Psalm 26:1-8; Jeremiah 15:10-14; Matthew 8:14-17
 
Saturday 29 August
 
Verse 12 of chapter 15 of the Book of Jeremiah is enigmatic: (No one can break iron, especially the iron from the north that is mixed with bronze.) There are a number of theories as to its meaning, the best I am able to do today being to say that it’s a reminder to us that Old Testament history all the way from the time of the patriarchs and matriarchs right through to that of the Persian Empire (i.e. the beginning of the 12th century BC to the middle of the 6th century BC) is actually almost exactly contiguous with what archaeologists have classified as the Iron Age in the Ancient Near East.
 
And so we have references to iron (as well as to an earlier Bronze Age) scattered throughout scripture.
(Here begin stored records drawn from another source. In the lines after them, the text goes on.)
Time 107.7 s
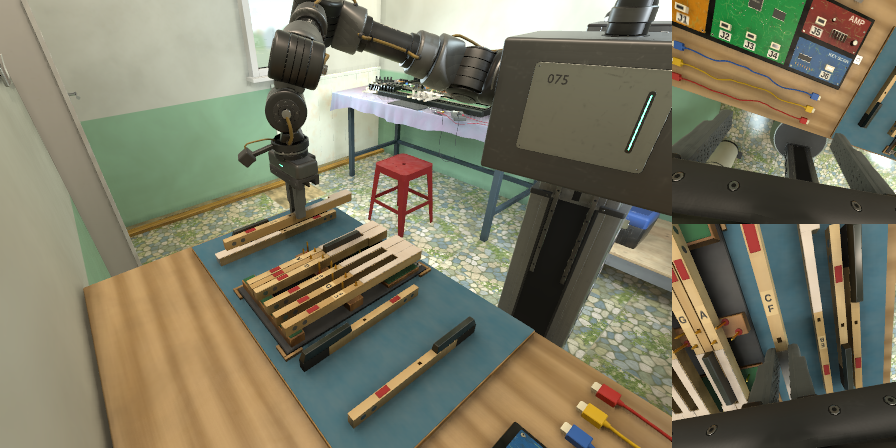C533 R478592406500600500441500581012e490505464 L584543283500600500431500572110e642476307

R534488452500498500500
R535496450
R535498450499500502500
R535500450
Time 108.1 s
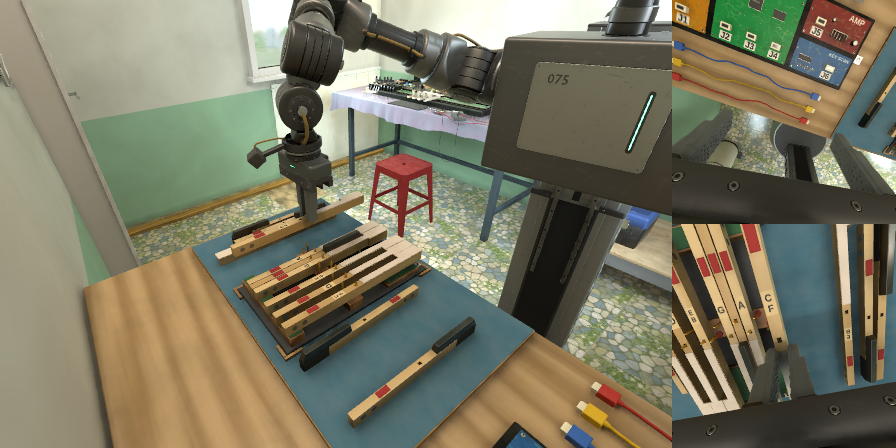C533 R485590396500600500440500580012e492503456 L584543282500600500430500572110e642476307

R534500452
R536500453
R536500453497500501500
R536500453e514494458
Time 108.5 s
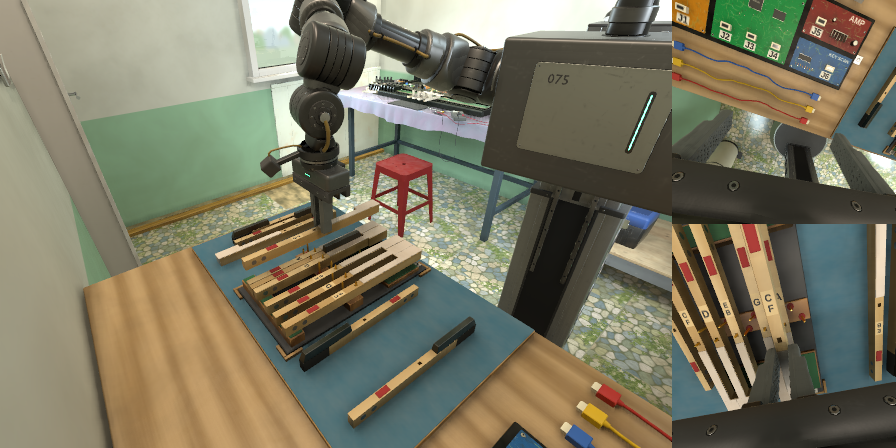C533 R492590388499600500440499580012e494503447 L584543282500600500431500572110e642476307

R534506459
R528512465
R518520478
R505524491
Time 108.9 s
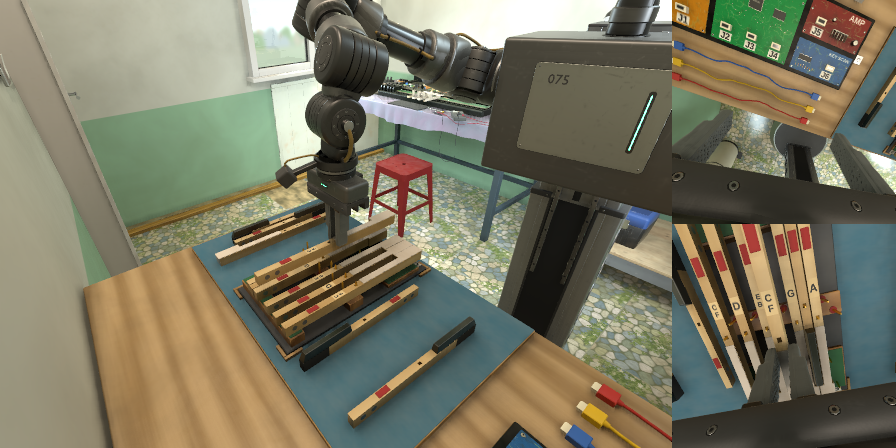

The earliest can be found in the 4th chapter of the Bible, and the latest in the 4th to last chapter. Genesis 4:22 mentions Tubal Cain as someone who made all kinds of tools out of bronze and iron; and Revelation 19:15 speaks of Jesus as ‘King of Kings and Lord of Lords’: and ‘He will rule over them with a rod of iron,’ John tells us . . .
 
. . . Revelation 18 speaking of all the goods people with money are able to buy such as precious stones, scarlet cloth, spices, ivory, marble (and even human lives!) as well as both bronze and iron.
 
One observation: if we were to work our way through such references as there are we can notice 1) when these are to actual artefacts and when the references are metaphorical, and 2) when iron (and bronze) are used for tools or weapons – or indeed both, as in:
 
Isaiah 2:4: ‘He will settle disputes among great nations. They will hammer their swords into ploughs:’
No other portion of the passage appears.